Section 4.3 of SICP is on non-deterministic computing, which involves building an ‘automatic search’ into the evaluator. Here expressions can have more than one possible value, so the evaluator chooses a possible value and checks if requirements are met. If not, the evaluator tries out new choices or backtracks to an earlier state where there are choices. The evaluation either end successfully or fails when there are no more choices.

What’s new here is the notion of ‘requirements being met’. In other words, declaring the desired state and getting the evaluator to find it rather than declaring the exact steps. It’s Day 1, but what comes to mind is querying a database. Instead of instructions, the user declares relations.

Prolog first appeared in 1972. I became more intrigued when I learned Datalog is a successor (how they relate will have to be a different post).

Perhaps it’s helpful to look an example, here from section 4.3.2.

Baker, Cooper, Fletcher, Miller, and Smith live on different floors of an apartment house that contains only five floors. Baker does not live on the top floor. Cooper does not live on the bottom floor. Fletcher does not live on either the top or the bottom floor. Miller lives on a higher floor than does Cooper, Smith does not live on a floor adjacent to Fletcher’s. Fletcher does not live on a floor adjacent to Cooper’s. Where does everyone live?

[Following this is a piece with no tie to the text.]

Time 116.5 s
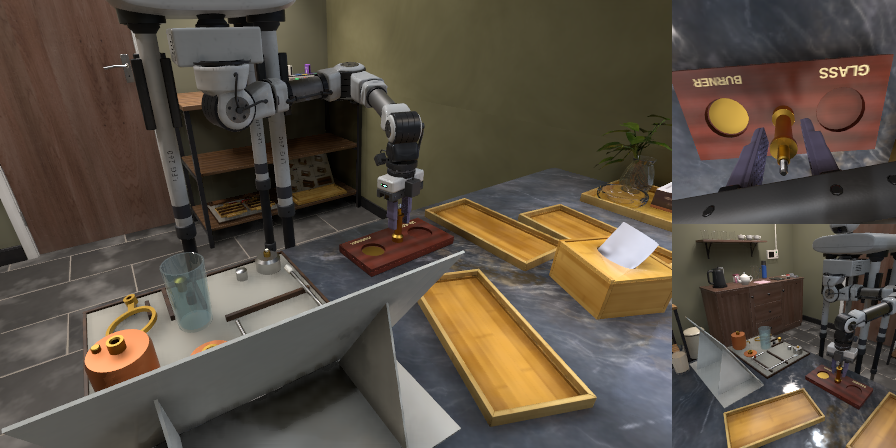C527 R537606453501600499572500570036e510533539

The Prolog solution on Rosetta Code is compact. Symbols are denoted with quotes, variables are uppercased. Chelsea Troy has a modified (to be non-deterministic) Scheme solution here.

select([A|As],S) :- select(A,S,S1), select(As,S1).

select([],_).

dinesmans(X) :-

%% Baker, Cooper, Fletcher, Miller, and Smith on different floors

%% of an apartment house with five floors.

select([Baker,Cooper,Fletcher,Miller,Smith],[1,2,3,4,5]),

%% Baker does not live on the top floor.

Baker =\= 5,

%% Cooper does not live on the bottom floor.

Cooper =\= 1,

%% Fletcher does not live on either the top or the bottom floor.

Fletcher =\= 1, Fletcher =\= 5,

%% Miller lives on a higher floor than does Cooper.

Miller > Cooper,

%% Smith does not live on a floor adjacent to Fletcher's.

1 =\= abs(Smith - Fletcher),

%% Fletcher does not live on a floor adjacent to Cooper's.

1 =\= abs(Fletcher - Cooper),

%% Where does everyone live?

X = ['Baker'(Baker), 'Cooper'(Cooper), 'Fletcher'(Fletcher),

'Miller'(Miller), 'Smith'(Smith)].

main :- bagof( X, dinesmans(X), L )

-> maplist( writeln, L), nl, write('No more solutions.')

; write('No solutions.’).

Verse and Mercury are functional logic languages; Mercury even calls itself 'Prolog meets Haskell’. Details will follow in later posts.